The claim for refund in the Lee Wilson & Co. case did not contain paragraph 4 of the sworn statement to the effect that the petitioner had borne the burden of the tax and had not shifted it or been reimbursed for it. The amended claim of the petitioners here did contain paragraph 4. Neither the claim of Lee Wilson & Co. nor the amended claim of the petitioners contained the margin data called for by Schedule D of the form or any other equivalent data or evidence to support their assertion that the taxpayer had borne the burden of the taxes, refund of which was sought, and had not shifted the taxes or been reimbursed for them. The statement which was attached to the Lee Wilson & Co. claim read as follows (page 317 of 111 F.2d):

“It is impossible to determine and prove how much of the tax, if any, was not absorbed by claimant and claimant believes and therefore asserts that it absorbed all the tax.

“Claimant demands refund of the entire amount paid because the Supreme Court has held that it was illegally assessed and collected and because any attempt to condition or restrict the refund thereof, by requiring proof that the tax was absorbed by the claimant, is unconstitutional and void.”

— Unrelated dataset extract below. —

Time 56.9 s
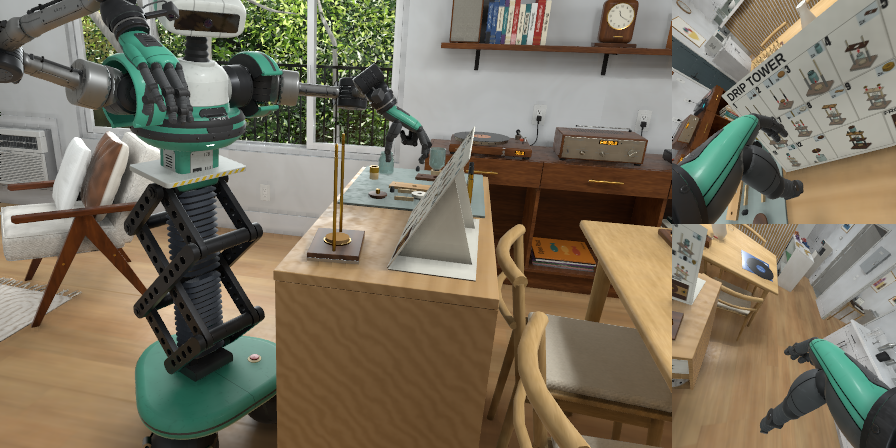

The difference, then, between the two claims is this: Lee Wilson & Co. did not assert under oath that it had borne the burden of the tax and had not shifted it or been reimbursed for it, while the petitioners here did so assert in their claim. Lee Wilson & Co. in the statement attached to its claim asserted that it was impossible to prove how much of the tax was not absorbed by it, and that it believed and asserted that it absorbed the entire tax. Petitioners here in their statement said that the data called for in Schedule D of the claim form was not available to them.

While, so far as assertions are concerned, the claim of the petitioners is no doubt a better claim than that considered in the Lee Wilson & Co. case, it is subject to the same infirmity which is referred to in both the Lee Wilson & Co. case and the case of Tennessee Consolidated Coal Co. v. Commissioner, supra, which is that it was not accompanied by a statement of evidence or evidentiary facts which would have enabled the Commissioner to determine the merits of petitioners’ claimed right to a refund under Section 902 of the Revenue Act of 1936. It was ruled in the Lee Wilson & Co. case that in connection with a claim for refund of processing taxes, there must be set forth, in accordance with the regulations prescribed by the Commissioner, evidence sufficient to establish “to the satisfaction of the Commissioner * * *, of the trial court, or the Board of Review” that the taxpayer bore the burden of the tax as prescribed by the statute (page 318 of 111 F.2d). It was also ruled in that case that a claim for refund which fails to meet the statutory requirements and has properly been disallowed by the *860Commissioner as defective, leaves the Board of Review without jurisdiction to grant a refund, and that in such a situation a dismissal by the Board of a petition for review is proper (page 318 of 111 F.2d).

The petitioners assert that the Commissioner may not impose upon a taxpayer who has no records, or whose records are destroyed, the impossible burden of furnishing margin data as required by Schedule D. This question appears to have been ruled adversely to petitioners by this Court in the Lee Wilson Co. case (page 318 of 111 F.2d). In any event, we think that it is not presented in this case, for the reason that petitioners’ statement that such data is not available is a mere assertion, conclusion or inference, unsupported by evidence or by a statement of evidentiary facts and unaccompanied by any showing that the petitioners have any competent evidence of any kind with which to substantiate their claim that the Wilson Milling Company has borne the burden of the tax, has not shifted it, and has not been reimbursed for it. Compare Tennessee Consolidated Coal Co. v. Commissioner, supra, page 454 of 117 F.2d.

Our conclusion is that the Board did not err in dismissing the petition for review. Its order is affirmed.